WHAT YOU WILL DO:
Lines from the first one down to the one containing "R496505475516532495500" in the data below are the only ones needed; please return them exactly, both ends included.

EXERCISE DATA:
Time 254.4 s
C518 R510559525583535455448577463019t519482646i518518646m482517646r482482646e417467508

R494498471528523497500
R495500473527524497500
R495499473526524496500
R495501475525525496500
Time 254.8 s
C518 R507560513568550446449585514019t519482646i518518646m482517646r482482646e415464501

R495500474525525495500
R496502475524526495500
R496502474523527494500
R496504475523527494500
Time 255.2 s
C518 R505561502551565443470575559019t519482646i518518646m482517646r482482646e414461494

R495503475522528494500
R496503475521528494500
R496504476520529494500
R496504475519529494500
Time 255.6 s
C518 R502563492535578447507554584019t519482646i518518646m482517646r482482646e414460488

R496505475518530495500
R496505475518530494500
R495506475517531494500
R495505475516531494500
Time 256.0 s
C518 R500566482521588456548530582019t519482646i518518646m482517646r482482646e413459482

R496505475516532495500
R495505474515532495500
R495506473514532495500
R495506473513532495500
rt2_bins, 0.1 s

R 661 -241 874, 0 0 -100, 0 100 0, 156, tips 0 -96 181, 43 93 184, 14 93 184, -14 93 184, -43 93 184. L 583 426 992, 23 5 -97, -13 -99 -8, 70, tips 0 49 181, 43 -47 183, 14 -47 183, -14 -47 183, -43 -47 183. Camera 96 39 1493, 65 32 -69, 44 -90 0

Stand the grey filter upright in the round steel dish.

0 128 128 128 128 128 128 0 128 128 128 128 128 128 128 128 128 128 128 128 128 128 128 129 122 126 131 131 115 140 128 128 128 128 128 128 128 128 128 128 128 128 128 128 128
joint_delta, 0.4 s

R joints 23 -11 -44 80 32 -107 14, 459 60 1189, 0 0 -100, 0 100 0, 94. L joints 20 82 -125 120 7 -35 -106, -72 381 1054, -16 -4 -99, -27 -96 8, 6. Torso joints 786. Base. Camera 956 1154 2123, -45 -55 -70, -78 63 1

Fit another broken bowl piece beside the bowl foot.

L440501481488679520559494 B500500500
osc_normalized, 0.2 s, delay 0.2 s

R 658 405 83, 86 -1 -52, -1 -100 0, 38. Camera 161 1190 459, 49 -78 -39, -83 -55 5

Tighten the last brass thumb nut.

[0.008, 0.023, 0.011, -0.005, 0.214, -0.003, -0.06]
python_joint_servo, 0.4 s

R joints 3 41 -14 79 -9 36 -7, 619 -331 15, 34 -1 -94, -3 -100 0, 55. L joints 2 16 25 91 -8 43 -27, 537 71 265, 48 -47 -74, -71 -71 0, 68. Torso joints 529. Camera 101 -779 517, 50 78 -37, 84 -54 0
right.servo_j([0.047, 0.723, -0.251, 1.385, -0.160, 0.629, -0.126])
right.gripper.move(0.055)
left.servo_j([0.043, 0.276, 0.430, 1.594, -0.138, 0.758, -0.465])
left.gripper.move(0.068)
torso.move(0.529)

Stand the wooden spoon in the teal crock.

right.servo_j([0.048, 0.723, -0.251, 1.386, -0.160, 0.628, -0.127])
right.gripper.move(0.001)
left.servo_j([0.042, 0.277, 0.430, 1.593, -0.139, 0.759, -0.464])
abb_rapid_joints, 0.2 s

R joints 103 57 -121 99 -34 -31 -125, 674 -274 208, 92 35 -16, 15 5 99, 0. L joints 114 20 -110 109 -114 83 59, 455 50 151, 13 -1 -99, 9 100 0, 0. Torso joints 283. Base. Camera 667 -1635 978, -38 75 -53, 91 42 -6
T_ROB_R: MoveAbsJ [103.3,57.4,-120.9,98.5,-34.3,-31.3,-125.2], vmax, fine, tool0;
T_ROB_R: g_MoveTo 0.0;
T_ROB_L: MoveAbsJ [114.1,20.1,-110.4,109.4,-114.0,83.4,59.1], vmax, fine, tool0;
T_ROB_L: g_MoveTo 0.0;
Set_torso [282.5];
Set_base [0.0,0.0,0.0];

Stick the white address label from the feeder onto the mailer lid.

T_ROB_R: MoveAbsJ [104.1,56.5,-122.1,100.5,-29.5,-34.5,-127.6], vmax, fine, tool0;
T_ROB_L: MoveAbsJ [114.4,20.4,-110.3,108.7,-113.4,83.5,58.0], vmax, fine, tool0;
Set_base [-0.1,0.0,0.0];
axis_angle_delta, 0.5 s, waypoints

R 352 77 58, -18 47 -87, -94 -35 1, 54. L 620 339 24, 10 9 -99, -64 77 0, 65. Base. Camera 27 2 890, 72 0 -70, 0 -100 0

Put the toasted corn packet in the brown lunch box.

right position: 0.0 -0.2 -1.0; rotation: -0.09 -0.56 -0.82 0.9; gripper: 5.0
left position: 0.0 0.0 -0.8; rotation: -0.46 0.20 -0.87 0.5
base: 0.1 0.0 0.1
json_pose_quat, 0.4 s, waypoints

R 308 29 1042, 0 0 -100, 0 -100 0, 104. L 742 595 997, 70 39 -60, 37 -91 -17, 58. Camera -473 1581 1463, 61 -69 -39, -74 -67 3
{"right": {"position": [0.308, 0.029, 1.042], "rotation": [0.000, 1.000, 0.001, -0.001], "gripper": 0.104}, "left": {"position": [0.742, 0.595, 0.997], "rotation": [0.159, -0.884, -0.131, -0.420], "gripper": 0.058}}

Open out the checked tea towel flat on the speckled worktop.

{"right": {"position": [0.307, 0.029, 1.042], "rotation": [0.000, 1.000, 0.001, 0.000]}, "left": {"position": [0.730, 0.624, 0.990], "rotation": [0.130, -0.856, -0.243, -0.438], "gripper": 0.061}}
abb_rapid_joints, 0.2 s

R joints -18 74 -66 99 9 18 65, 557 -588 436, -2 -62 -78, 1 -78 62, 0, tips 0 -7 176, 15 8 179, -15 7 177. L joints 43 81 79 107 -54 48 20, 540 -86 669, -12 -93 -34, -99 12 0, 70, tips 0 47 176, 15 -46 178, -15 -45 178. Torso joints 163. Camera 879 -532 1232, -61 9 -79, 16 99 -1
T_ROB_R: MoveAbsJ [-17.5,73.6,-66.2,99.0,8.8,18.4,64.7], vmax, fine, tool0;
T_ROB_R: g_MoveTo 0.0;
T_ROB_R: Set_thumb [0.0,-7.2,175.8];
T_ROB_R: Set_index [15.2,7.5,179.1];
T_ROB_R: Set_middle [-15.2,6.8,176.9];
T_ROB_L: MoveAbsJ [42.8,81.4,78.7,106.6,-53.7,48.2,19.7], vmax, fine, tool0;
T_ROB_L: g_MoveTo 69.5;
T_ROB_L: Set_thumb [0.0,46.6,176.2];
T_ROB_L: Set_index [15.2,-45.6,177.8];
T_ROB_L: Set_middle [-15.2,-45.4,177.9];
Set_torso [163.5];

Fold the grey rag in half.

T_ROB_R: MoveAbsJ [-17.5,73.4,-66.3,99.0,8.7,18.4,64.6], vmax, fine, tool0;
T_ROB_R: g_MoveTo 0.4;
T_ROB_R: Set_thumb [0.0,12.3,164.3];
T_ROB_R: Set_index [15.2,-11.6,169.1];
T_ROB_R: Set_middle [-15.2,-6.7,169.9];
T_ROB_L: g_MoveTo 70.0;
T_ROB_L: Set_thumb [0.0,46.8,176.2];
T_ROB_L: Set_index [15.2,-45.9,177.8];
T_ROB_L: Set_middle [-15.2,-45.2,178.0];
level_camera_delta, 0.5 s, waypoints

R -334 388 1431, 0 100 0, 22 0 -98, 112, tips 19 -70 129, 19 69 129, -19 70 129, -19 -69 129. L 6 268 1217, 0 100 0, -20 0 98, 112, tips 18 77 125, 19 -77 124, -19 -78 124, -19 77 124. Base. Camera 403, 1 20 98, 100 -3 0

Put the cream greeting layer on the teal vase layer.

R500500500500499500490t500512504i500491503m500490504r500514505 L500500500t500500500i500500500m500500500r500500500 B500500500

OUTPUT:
Time 254.4 s
C518 R510559525583535455448577463019t519482646i518518646m482517646r482482646e417467508

R494498471528523497500
R495500473527524497500
R495499473526524496500
R495501475525525496500
Time 254.8 s
C518 R507560513568550446449585514019t519482646i518518646m482517646r482482646e415464501

R495500474525525495500
R496502475524526495500
R496502474523527494500
R496504475523527494500
Time 255.2 s
C518 R505561502551565443470575559019t519482646i518518646m482517646r482482646e414461494

R495503475522528494500
R496503475521528494500
R496504476520529494500
R496504475519529494500
Time 255.6 s
C518 R502563492535578447507554584019t519482646i518518646m482517646r482482646e414460488

R496505475518530495500
R496505475518530494500
R495506475517531494500
R495505475516531494500
Time 256.0 s
C518 R500566482521588456548530582019t519482646i518518646m482517646r482482646e413459482

R496505475516532495500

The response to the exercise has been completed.